OutSense granted patents for smart toilet technology
- June 28, 2021
- Steve Rogerson

Israeli digital health start-up OutSense has been granted patents for its IoT technology that analyses human waste to gain medical insights.
The company has filed three patent families involving elements of its medical toilet sensor.
The first patent is for detecting hidden blood in the toilet bowl. The device uses reflected light from the toilet bowl to determine the optical signature of hidden blood in the stool. A patent for this element of the technology has been granted in the USA, Europe, Japan and China.
A second patent has been secured in Europe and is pending in other countries for the company’s technique that can effectively analyse numerous constituents of stool and for spatial distribution of blood traces. On the basis of this analysis, the technique can identify blood origin along the gastro-intestinal tract.

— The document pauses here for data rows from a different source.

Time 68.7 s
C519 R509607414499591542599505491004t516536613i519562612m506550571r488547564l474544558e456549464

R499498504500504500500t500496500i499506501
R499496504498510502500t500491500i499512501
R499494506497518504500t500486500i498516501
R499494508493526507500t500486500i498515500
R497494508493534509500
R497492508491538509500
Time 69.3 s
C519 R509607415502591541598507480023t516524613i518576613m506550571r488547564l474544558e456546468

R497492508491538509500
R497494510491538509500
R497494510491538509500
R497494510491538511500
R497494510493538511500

A third patent is pending for the company’s technique to detect constituents of urine and dehydration from analysis of urine and stool.

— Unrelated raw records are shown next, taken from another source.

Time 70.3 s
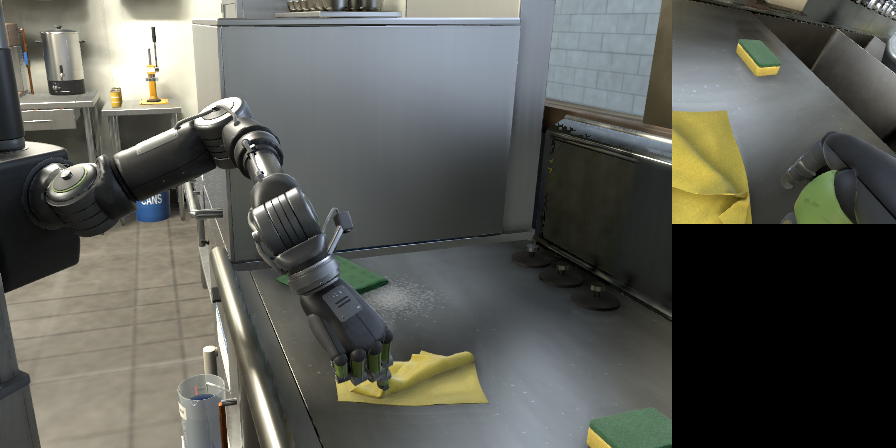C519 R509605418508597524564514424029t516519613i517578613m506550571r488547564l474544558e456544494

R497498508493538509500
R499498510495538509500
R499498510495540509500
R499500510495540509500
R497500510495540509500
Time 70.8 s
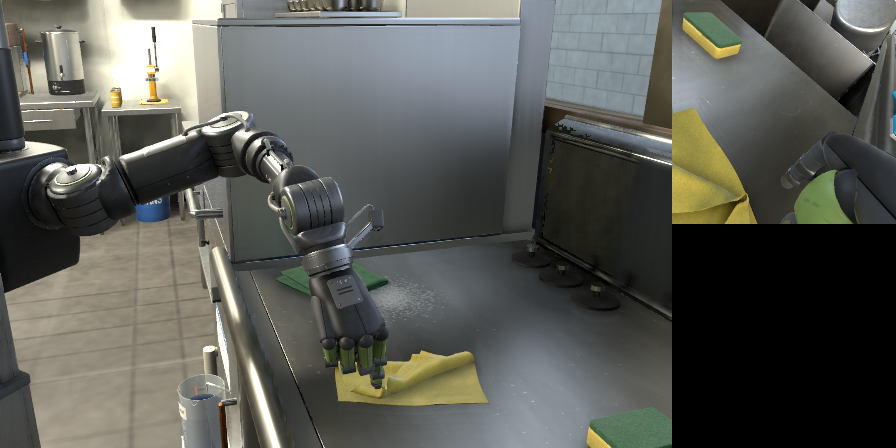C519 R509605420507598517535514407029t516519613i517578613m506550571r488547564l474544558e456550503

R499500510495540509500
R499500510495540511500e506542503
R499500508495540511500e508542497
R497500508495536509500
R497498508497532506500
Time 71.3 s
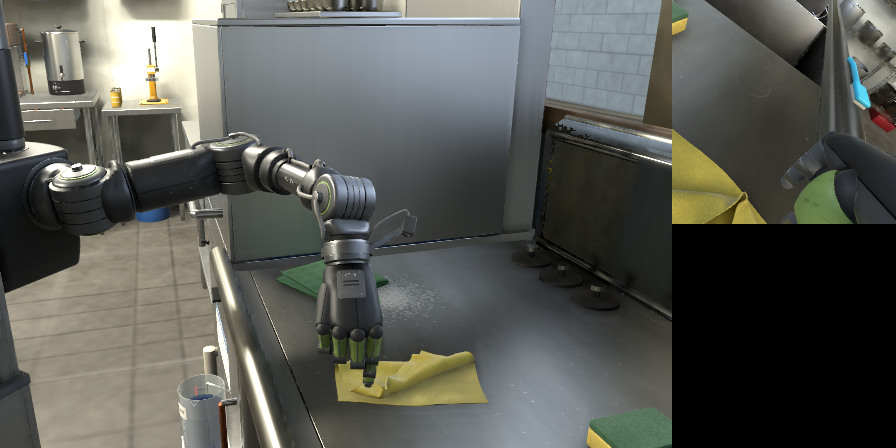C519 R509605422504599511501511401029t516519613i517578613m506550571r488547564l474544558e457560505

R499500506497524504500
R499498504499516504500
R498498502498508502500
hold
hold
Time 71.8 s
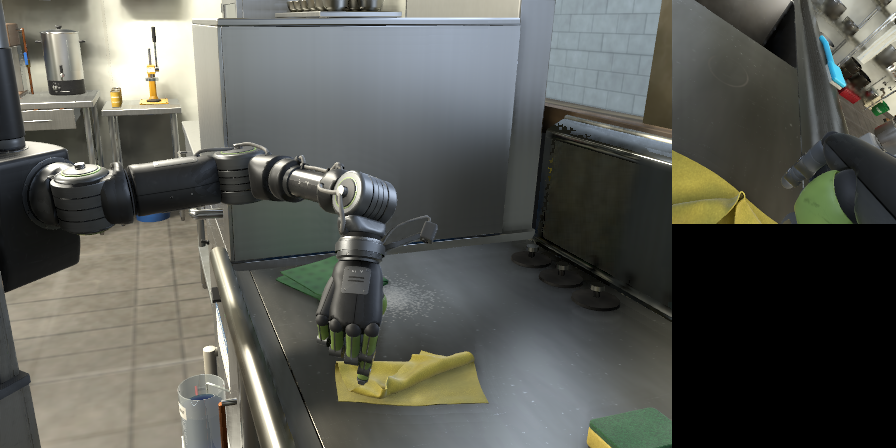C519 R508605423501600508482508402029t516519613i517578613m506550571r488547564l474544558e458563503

“The patent approvals underscore the company’s strong intellectual property position and its clear lead over competitors in the field of stool and urine monitoring,” said Yfat Scialom, CEO of OutSense. “With the explosive growth in digital medicine, this kind of monitoring is going to become the norm.”
Hidden blood is crucial to the detection of colorectal cancer, inflammatory bowel disease and urinary infections. The company’s technology includes multi-spectral optical sensors, a light source and an autonomous inspection device that includes a wifi connection. The device scans the human waste, identifies the optical footprint of the faeces and urine components, sends the data for AI cloud-based analysis, and then supplies indications of various diseases at a high proven level of precision.

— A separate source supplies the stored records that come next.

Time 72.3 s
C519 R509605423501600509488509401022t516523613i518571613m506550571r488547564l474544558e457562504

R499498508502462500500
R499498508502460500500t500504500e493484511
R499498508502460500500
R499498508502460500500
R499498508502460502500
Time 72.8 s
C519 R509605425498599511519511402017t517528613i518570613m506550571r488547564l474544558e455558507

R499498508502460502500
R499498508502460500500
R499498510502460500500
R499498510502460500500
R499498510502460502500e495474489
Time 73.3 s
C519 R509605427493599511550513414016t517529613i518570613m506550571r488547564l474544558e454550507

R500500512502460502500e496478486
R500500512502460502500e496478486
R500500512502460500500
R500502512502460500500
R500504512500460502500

An additional tool developed by the company goes one step further by diagnosing abnormalities within the human waste. The information from the sampled blood, combined with additional analysis of the time from the bleeding to the excretion, provide details of the pathology of the bleeding. A certain pattern can determine whether the bleeding is from fissures or haemorrhoids or from polyps or tumours, or possibly from ulcers.
CommuniCare, a healthcare enterprise with more than 90 facilities in the USA, will begin piloting the technology later this year. In addition to this pilot, OutSense is also conducting clinical trials in Israel as well as a pilot in Japan. CommuniCare’s subsidiary, Longevity Venture Partners, is investing in OutSense.